The second programme of films opens with one of his more renowned works, Scenes from Under Childhood, Section One (1967). It seems to me there’s a penetrating darkness to the vision of childhood here, the images snatched from black leader, flashes of red, a strange sense of dislocation and eeriness. Maybe that’s the soundtrack (apparently Brakhage preferred it without, but there’s an optional one and I do prefer it to silence — what even is “silent” as a film concept, really, for those of us who live in the world, where there are constantly noises in the background?). Anyway, this is a potent poetic opening to what is a three-part film (the other two are not included here), as strong as anything in this period of his work. The Machine of Eden (1970) follows it as a bit of a landscape piece with glorious glowering skies, albeit in an impressionistic collage. However, I like the way that Stan Brakhage really mined his domestic life in this period of his filmmaking, reflected in Star Garden (1974). He must have been quite an intense dad to grow up with but he was always there filming his kids, his home, the special reflection of light through blinds, through paper, the edge of a dress, a spectral presence always because isn’t all film ultimately about light? Rounding out the group, Desert (1976) is a short film that I gather is more about the idea of a desert, expertly evoked with the light and filters, except for those brief moments when it just seems grey and suburban.

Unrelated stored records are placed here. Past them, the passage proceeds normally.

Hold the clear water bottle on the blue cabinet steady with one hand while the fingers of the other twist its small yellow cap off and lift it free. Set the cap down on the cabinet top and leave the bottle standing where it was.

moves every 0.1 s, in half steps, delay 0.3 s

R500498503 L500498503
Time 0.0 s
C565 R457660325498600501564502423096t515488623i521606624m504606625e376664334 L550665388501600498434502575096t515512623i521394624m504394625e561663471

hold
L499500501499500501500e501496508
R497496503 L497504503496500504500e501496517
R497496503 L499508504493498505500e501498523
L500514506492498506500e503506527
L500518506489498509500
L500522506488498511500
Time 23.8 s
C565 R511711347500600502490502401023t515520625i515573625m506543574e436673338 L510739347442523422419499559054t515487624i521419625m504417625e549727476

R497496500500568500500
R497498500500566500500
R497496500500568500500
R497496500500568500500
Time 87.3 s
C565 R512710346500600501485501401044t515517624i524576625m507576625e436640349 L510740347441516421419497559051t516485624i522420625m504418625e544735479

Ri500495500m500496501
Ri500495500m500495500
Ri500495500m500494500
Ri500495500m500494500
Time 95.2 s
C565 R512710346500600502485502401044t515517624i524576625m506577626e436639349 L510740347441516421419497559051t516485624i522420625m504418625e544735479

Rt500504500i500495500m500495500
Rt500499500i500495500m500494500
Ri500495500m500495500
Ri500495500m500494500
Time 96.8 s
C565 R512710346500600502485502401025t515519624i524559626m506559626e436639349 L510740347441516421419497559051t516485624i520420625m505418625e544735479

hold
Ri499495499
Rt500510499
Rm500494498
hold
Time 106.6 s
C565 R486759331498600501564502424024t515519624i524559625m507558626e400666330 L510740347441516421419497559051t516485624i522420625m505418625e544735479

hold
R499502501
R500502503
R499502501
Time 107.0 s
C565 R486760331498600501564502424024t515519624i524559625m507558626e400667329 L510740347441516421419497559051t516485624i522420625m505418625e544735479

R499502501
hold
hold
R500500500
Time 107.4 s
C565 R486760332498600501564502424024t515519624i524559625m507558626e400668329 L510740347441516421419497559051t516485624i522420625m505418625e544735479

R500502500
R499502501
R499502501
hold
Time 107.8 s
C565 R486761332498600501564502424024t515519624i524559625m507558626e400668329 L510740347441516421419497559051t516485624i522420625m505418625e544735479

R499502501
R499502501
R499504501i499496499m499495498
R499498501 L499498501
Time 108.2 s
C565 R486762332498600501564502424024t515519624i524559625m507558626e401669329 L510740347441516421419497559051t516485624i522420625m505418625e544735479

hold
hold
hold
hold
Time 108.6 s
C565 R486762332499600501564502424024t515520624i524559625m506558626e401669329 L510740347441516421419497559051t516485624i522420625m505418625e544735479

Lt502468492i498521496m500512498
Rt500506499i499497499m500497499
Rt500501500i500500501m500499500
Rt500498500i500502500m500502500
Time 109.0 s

For the third programme of films, there is a movement towards the abstract, starting with The Process (1972), as images of people both become colour fields and are intercut with flashing blocks of colour suggesting (as I gather it) one’s closed eyelids and the idea of recalling something. There’s death in Burial Path (1978) in the shape of a bird, placed carefully in a cardboard box, and then there’s the recollection of death, the camera moving on to other things before looping back around to the bird. The duplicity in Duplicity III (1980) is presumably the spectacle of theatre as put on by his children and their classmates, but there’s almost an epic quality here. That sense is aided by showing these scenes alongside animals, a sort of contrast between lies and unadorned truth that evokes something essential. Four animals are intercut with one another in The Domain of the Moment (1977), though I don’t think that snake is making friends with the mouse. There’s a mystery and a beauty to his editing here. Of course, maybe you just need to be in the right mood to appreciate any abstract experimental film but Murder Psalm (1980) was very much it when I watched it: a collage of images, textures and grains of film and video, the shock of life and of death, the play of children and of armies, juxtaposing these eternal themes under an evocative title that suggests a continuity of behaviour from the humiliated child onwards and outwards through history. Rounding out the programme, one does wonder how Criterion decided which of the 20 films in Arabic Numeral Series to present. Ostensibly 12 (1982) is an abstract series of lights piercing the darkness, shimmering and hazy as if reflected through many layers and then gone. It has its own hypnotic pulse and I wonder again at the deeper meaning.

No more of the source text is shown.